Wood Box Heroes: The best work that I’ve done is exactly what you just said. The latter of those two it’s a very soulful, thought provoking ideas that are put to melodies that leave you wanting to hear it again, and so you wind up hitting, I think anyway, I’d like to think that happens, is that they hit repeat on some of these things and want to hear it again. But I’ve done my fair share of appointment writing, in Nashville you show up. Two or three, maybe sometimes four writers in a room and you sling an idea up against the wall or hundreds of ideas up against the wall and see what sticks, but still there’s just there’s something just goes right back to what you were saying with COVID and, the rebirth of the renaissance of roots music and all that stuff, people are searching for ideas and thoughts and soul and things now. That’s where I’ve gravitated more towards, is writing things that are, and it doesn’t have to be serious topics either, it’s just topics that are weighing on you. In a day and you try to make sense of it, . So that’s where I’m at. 

Fergus Stone: Your band is a kind of the classic five piece bluegrass band. Should we expect any changes from that? Is anybody gonna bring out a synthesizer or a saxophone or a a bull whip or anything like that? 

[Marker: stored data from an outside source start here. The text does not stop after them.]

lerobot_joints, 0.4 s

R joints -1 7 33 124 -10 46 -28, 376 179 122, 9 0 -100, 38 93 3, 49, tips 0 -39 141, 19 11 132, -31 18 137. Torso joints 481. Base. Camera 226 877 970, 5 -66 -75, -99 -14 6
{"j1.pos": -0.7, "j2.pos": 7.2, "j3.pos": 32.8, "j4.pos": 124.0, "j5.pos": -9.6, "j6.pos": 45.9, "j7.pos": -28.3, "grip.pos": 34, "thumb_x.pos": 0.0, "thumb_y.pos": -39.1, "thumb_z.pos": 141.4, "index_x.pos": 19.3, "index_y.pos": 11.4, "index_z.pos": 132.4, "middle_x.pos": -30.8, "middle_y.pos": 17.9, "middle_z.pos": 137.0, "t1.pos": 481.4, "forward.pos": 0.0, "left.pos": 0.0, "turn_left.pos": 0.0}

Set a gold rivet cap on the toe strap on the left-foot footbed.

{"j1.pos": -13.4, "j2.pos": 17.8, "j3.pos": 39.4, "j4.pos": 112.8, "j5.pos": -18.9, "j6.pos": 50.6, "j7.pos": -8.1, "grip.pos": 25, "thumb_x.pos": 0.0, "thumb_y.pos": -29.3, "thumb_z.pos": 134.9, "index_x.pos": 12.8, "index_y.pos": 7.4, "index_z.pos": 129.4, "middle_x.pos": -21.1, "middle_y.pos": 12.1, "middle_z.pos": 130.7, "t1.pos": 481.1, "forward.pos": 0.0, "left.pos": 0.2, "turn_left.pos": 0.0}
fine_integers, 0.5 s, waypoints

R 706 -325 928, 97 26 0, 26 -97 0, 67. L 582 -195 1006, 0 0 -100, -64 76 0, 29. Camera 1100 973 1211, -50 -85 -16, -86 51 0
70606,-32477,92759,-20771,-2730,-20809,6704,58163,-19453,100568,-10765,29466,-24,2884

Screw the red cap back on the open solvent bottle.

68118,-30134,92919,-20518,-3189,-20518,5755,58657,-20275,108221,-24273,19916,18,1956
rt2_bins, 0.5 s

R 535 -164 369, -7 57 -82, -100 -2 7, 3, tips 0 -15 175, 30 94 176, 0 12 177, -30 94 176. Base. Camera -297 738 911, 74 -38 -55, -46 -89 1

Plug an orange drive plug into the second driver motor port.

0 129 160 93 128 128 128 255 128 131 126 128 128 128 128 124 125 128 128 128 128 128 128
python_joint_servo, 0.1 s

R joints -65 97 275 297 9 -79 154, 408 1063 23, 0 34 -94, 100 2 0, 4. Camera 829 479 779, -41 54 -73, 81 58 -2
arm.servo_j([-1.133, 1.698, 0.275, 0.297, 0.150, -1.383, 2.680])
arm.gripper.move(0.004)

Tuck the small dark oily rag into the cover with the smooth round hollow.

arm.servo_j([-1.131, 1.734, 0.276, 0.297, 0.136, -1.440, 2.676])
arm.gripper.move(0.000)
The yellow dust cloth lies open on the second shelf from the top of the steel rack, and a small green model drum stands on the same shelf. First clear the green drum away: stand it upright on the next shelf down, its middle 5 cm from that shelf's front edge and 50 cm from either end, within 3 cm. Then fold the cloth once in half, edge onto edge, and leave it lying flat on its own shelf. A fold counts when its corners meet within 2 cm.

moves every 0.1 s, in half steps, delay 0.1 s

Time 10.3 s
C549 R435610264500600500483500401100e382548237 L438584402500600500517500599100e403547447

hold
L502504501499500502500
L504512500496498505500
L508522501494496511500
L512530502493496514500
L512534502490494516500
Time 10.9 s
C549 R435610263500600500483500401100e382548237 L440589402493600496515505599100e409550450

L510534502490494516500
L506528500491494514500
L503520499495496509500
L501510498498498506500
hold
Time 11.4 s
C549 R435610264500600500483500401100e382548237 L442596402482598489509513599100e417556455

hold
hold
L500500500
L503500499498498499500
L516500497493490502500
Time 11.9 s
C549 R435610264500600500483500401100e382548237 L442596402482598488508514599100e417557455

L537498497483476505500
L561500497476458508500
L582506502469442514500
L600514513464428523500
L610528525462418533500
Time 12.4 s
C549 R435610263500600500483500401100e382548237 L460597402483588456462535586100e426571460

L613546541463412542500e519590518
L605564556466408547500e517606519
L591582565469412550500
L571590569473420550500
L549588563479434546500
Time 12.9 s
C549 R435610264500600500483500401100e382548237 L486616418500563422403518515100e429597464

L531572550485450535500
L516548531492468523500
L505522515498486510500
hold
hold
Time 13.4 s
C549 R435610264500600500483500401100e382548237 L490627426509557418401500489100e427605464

Wood Box Heroes: It looks like you’re quintessential five piece bluegrass band on, from the outside, but man our live show is pretty dynamic. And we’ve gotten into these little trinkets on the floor. We call them pedal boards and all that stuff. Matt Menifee is the mastermind. Behind all this stuff. He branches out into so many different forms of music, but it really adds to just the sonic nature of our shows and it just comes with the ebb and flow of it, but it’s really cool to watch that and a video just doesn’t do it justice. I will say that. So definitely if you can make it down to the midwinter bluegrass festival. 

Fergus Stone: I’m definitely going to be there next Saturday. Anyway we’ve probably taken up enough of Neil’s time here. And I’ll say thanks for joining us and we’ll send it back to Neil with the Woodbox Heroes, February 15th and you’ve got two shows. I think one in the late morning and one in the evening. Is that correct? Or do you even know those times yet? 

Wood Box Heroes: I think we’re on for 3:50 and 8:15. If I’m all right. 

Fergus Stone: Remembering correctly, I hope I can, I hope I can get a seat. And so thanks so much for joining us back to you, Neil.